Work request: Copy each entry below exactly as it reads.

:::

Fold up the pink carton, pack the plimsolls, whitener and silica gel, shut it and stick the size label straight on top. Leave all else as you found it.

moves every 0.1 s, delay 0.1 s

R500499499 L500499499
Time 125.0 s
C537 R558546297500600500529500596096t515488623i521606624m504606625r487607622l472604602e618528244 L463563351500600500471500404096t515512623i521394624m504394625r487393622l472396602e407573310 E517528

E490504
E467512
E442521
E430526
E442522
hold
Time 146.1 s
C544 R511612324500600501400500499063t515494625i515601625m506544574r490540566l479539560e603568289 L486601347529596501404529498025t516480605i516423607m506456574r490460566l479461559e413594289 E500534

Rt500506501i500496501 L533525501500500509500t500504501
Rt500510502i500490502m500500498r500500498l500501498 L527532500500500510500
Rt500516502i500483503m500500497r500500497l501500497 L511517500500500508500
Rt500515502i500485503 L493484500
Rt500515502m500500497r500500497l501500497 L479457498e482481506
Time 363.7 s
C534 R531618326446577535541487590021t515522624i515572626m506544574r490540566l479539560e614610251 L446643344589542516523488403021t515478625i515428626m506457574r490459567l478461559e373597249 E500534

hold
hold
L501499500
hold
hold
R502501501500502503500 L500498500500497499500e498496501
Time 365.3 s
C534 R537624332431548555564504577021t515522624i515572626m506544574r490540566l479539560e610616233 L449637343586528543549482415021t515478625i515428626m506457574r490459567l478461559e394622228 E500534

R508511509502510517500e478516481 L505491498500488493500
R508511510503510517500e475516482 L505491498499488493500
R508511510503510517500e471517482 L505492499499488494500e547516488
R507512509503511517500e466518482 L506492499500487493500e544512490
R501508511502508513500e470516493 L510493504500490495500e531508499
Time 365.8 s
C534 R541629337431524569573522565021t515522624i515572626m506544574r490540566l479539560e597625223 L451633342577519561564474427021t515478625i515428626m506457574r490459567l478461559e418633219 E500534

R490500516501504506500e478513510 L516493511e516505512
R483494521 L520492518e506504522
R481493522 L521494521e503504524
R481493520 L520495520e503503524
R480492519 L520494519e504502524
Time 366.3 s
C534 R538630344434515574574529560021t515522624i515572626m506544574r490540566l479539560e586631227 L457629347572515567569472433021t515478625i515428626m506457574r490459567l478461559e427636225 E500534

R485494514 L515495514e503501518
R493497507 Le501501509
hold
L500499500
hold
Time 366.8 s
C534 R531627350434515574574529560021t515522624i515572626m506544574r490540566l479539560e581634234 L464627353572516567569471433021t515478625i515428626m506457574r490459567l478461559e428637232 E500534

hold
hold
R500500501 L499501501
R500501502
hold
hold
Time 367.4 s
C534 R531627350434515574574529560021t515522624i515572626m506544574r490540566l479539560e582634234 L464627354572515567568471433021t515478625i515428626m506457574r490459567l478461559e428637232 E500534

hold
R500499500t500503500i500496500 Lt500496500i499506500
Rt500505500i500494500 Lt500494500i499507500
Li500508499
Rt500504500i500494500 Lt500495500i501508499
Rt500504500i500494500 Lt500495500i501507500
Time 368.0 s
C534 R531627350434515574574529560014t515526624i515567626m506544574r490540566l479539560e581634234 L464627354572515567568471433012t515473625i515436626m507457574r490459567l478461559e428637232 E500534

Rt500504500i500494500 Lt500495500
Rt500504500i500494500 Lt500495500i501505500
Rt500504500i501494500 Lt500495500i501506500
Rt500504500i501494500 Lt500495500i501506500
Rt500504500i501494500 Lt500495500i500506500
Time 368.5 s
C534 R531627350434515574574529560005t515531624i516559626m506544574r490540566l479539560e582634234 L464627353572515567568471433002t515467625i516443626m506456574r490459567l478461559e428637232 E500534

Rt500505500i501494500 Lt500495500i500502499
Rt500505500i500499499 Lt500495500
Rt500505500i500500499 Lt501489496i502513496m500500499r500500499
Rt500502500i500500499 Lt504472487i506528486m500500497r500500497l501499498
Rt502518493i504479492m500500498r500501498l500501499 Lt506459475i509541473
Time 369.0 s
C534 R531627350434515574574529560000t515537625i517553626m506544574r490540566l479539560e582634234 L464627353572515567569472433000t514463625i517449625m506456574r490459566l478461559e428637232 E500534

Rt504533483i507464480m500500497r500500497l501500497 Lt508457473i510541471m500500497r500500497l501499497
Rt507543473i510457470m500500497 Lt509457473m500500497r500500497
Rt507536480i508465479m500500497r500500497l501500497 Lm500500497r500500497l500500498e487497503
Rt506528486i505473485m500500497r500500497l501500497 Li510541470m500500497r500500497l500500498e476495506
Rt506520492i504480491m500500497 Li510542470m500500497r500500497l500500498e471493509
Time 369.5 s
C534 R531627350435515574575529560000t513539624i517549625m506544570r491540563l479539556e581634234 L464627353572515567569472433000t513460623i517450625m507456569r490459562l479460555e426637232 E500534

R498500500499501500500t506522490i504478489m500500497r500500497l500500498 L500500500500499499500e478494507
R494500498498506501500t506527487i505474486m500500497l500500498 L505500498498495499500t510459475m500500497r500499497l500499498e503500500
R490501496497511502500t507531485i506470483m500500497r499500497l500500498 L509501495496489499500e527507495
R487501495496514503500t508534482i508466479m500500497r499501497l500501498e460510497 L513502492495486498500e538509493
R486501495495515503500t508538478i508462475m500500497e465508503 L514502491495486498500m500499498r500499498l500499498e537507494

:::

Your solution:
Fold up the pink carton, pack the plimsolls, whitener and silica gel, shut it and stick the size label straight on top. Leave all else as you found it.

moves every 0.1 s, delay 0.1 s

R500499499 L500499499
Time 125.0 s
C537 R558546297500600500529500596096t515488623i521606624m504606625r487607622l472604602e618528244 L463563351500600500471500404096t515512623i521394624m504394625r487393622l472396602e407573310 E517528

E490504
E467512
E442521
E430526
E442522
hold
Time 146.1 s
C544 R511612324500600501400500499063t515494625i515601625m506544574r490540566l479539560e603568289 L486601347529596501404529498025t516480605i516423607m506456574r490460566l479461559e413594289 E500534

Rt500506501i500496501 L533525501500500509500t500504501
Rt500510502i500490502m500500498r500500498l500501498 L527532500500500510500
Rt500516502i500483503m500500497r500500497l501500497 L511517500500500508500
Rt500515502i500485503 L493484500
Rt500515502m500500497r500500497l501500497 L479457498e482481506
Time 363.7 s
C534 R531618326446577535541487590021t515522624i515572626m506544574r490540566l479539560e614610251 L446643344589542516523488403021t515478625i515428626m506457574r490459567l478461559e373597249 E500534

hold
hold
L501499500
hold
hold
R502501501500502503500 L500498500500497499500e498496501
Time 365.3 s
C534 R537624332431548555564504577021t515522624i515572626m506544574r490540566l479539560e610616233 L449637343586528543549482415021t515478625i515428626m506457574r490459567l478461559e394622228 E500534

R508511509502510517500e478516481 L505491498500488493500
R508511510503510517500e475516482 L505491498499488493500
R508511510503510517500e471517482 L505492499499488494500e547516488
R507512509503511517500e466518482 L506492499500487493500e544512490
R501508511502508513500e470516493 L510493504500490495500e531508499
Time 365.8 s
C534 R541629337431524569573522565021t515522624i515572626m506544574r490540566l479539560e597625223 L451633342577519561564474427021t515478625i515428626m506457574r490459567l478461559e418633219 E500534

R490500516501504506500e478513510 L516493511e516505512
R483494521 L520492518e506504522
R481493522 L521494521e503504524
R481493520 L520495520e503503524
R480492519 L520494519e504502524
Time 366.3 s
C534 R538630344434515574574529560021t515522624i515572626m506544574r490540566l479539560e586631227 L457629347572515567569472433021t515478625i515428626m506457574r490459567l478461559e427636225 E500534

R485494514 L515495514e503501518
R493497507 Le501501509
hold
L500499500
hold
Time 366.8 s
C534 R531627350434515574574529560021t515522624i515572626m506544574r490540566l479539560e581634234 L464627353572516567569471433021t515478625i515428626m506457574r490459567l478461559e428637232 E500534

hold
hold
R500500501 L499501501
R500501502
hold
hold
Time 367.4 s
C534 R531627350434515574574529560021t515522624i515572626m506544574r490540566l479539560e582634234 L464627354572515567568471433021t515478625i515428626m506457574r490459567l478461559e428637232 E500534

hold
R500499500t500503500i500496500 Lt500496500i499506500
Rt500505500i500494500 Lt500494500i499507500
Li500508499
Rt500504500i500494500 Lt500495500i501508499
Rt500504500i500494500 Lt500495500i501507500
Time 368.0 s
C534 R531627350434515574574529560014t515526624i515567626m506544574r490540566l479539560e581634234 L464627354572515567568471433012t515473625i515436626m507457574r490459567l478461559e428637232 E500534

Rt500504500i500494500 Lt500495500
Rt500504500i500494500 Lt500495500i501505500
Rt500504500i501494500 Lt500495500i501506500
Rt500504500i501494500 Lt500495500i501506500
Rt500504500i501494500 Lt500495500i500506500
Time 368.5 s
C534 R531627350434515574574529560005t515531624i516559626m506544574r490540566l479539560e582634234 L464627353572515567568471433002t515467625i516443626m506456574r490459567l478461559e428637232 E500534

Rt500505500i501494500 Lt500495500i500502499
Rt500505500i500499499 Lt500495500
Rt500505500i500500499 Lt501489496i502513496m500500499r500500499
Rt500502500i500500499 Lt504472487i506528486m500500497r500500497l501499498
Rt502518493i504479492m500500498r500501498l500501499 Lt506459475i509541473
Time 369.0 s
C534 R531627350434515574574529560000t515537625i517553626m506544574r490540566l479539560e582634234 L464627353572515567569472433000t514463625i517449625m506456574r490459566l478461559e428637232 E500534

Rt504533483i507464480m500500497r500500497l501500497 Lt508457473i510541471m500500497r500500497l501499497
Rt507543473i510457470m500500497 Lt509457473m500500497r500500497
Rt507536480i508465479m500500497r500500497l501500497 Lm500500497r500500497l500500498e487497503
Rt506528486i505473485m500500497r500500497l501500497 Li510541470m500500497r500500497l500500498e476495506
Rt506520492i504480491m500500497 Li510542470m500500497r500500497l500500498e471493509
Time 369.5 s
C534 R531627350435515574575529560000t513539624i517549625m506544570r491540563l479539556e581634234 L464627353572515567569472433000t513460623i517450625m507456569r490459562l479460555e426637232 E500534

R498500500499501500500t506522490i504478489m500500497r500500497l500500498 L500500500500499499500e478494507
R494500498498506501500t506527487i505474486m500500497l500500498 L505500498498495499500t510459475m500500497r500499497l500499498e503500500
R490501496497511502500t507531485i506470483m500500497r499500497l500500498 L509501495496489499500e527507495
R487501495496514503500t508534482i508466479m500500497r499501497l500501498e460510497 L513502492495486498500e538509493
R486501495495515503500t508538478i508462475m500500497e465508503 L514502491495486498500m500499498r500499498l500499498e537507494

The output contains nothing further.